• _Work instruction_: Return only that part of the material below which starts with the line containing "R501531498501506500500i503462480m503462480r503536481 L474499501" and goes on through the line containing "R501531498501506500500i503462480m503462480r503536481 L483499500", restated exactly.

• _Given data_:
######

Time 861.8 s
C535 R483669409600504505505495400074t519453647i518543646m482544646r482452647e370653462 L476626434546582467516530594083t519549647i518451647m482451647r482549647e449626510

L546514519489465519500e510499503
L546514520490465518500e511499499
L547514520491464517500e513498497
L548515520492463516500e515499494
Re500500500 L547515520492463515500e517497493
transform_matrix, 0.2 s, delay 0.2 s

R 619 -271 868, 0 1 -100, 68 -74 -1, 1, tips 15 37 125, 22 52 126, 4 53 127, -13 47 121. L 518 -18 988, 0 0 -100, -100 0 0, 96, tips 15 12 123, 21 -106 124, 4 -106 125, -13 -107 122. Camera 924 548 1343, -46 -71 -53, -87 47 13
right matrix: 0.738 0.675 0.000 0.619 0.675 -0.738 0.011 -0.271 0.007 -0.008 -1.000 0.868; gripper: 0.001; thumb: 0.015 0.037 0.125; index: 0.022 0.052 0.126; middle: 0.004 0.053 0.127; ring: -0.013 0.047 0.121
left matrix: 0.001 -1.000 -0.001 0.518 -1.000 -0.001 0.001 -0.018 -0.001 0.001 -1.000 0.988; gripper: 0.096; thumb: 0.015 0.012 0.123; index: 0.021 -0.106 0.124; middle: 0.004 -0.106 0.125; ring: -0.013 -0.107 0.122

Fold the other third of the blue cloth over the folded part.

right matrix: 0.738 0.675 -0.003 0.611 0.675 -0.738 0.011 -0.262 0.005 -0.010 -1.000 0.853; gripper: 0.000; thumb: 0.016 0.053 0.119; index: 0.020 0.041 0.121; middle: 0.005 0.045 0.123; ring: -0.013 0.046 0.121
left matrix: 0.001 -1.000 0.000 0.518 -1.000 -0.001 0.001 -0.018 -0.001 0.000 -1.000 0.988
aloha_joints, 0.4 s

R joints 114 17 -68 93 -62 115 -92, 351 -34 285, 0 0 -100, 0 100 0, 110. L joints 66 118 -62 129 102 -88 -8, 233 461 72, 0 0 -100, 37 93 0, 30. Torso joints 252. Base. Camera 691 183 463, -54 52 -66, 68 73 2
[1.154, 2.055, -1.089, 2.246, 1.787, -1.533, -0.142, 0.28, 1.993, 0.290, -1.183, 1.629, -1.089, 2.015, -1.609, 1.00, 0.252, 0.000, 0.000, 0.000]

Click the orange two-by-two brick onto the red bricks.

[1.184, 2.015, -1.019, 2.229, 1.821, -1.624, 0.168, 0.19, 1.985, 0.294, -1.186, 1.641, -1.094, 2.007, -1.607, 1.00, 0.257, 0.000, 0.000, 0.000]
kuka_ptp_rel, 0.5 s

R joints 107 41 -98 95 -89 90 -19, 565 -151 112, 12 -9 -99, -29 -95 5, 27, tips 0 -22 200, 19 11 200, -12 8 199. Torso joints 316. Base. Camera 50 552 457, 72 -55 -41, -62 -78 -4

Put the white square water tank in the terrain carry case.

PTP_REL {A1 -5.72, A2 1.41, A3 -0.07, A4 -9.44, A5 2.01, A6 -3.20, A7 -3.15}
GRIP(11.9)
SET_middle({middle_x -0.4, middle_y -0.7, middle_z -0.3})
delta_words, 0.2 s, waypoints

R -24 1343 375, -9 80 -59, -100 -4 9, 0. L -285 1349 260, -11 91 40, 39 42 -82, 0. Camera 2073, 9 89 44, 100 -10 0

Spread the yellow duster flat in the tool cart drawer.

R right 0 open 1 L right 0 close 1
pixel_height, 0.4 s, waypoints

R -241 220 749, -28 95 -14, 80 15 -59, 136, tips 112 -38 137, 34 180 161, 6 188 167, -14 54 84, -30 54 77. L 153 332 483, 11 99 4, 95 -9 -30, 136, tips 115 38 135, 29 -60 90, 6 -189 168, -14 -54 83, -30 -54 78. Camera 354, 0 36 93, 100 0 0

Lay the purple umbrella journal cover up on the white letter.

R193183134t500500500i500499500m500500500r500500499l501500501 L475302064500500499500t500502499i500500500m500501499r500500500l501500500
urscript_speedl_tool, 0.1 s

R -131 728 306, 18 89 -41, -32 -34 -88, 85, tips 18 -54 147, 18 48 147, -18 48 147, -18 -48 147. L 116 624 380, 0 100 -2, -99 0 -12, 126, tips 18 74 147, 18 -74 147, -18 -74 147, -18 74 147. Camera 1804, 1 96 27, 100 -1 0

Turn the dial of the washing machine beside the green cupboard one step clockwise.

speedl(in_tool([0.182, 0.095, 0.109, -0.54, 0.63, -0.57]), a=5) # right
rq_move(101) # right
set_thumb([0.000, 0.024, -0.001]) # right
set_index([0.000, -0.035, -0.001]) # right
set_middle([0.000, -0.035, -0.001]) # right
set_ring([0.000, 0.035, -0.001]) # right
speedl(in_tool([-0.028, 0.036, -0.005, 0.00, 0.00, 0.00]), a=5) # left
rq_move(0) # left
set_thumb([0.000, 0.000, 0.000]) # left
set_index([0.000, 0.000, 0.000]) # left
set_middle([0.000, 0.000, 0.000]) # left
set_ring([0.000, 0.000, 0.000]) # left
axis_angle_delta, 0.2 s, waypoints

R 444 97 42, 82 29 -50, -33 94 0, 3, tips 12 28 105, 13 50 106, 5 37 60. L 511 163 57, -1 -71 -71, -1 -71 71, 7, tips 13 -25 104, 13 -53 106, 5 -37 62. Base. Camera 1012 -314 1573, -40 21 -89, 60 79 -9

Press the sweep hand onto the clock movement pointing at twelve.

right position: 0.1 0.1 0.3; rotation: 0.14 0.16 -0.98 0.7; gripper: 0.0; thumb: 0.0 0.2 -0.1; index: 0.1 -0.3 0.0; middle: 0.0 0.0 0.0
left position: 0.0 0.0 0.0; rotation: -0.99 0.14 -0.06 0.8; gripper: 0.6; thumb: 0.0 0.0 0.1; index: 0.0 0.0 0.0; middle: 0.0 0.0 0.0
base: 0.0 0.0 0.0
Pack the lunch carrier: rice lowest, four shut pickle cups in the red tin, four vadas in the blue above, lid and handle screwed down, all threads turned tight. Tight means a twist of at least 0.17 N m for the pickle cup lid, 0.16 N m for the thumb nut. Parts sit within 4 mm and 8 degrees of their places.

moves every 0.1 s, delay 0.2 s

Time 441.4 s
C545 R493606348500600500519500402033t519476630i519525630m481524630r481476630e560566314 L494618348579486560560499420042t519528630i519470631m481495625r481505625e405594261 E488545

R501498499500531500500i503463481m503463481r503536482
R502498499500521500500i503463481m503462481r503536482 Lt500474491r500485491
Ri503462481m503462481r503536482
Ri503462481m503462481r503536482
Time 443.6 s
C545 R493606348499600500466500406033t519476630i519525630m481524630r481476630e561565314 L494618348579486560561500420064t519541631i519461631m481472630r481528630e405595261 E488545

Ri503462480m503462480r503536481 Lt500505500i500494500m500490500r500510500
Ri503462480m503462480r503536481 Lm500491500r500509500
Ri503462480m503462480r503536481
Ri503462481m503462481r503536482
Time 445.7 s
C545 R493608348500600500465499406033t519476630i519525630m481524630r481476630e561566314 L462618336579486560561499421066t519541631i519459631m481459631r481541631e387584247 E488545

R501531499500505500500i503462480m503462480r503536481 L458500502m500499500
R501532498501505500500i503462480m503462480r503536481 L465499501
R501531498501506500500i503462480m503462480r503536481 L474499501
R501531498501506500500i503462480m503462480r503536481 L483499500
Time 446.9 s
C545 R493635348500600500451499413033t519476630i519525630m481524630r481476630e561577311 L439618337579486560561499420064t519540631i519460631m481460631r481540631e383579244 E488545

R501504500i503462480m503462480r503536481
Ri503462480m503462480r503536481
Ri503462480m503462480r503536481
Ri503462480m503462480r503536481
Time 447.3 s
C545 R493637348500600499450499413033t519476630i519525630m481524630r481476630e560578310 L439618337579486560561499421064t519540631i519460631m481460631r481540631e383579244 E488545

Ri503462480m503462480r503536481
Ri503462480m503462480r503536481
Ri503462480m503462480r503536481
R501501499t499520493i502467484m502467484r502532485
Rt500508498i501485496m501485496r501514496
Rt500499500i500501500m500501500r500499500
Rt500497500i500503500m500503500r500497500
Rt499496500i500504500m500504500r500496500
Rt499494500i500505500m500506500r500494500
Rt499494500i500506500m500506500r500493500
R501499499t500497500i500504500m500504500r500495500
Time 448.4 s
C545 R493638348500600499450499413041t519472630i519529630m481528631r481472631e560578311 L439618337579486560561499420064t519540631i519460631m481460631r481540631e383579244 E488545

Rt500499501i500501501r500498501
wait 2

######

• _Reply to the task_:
R501531498501506500500i503462480m503462480r503536481 L474499501
R501531498501506500500i503462480m503462480r503536481 L483499500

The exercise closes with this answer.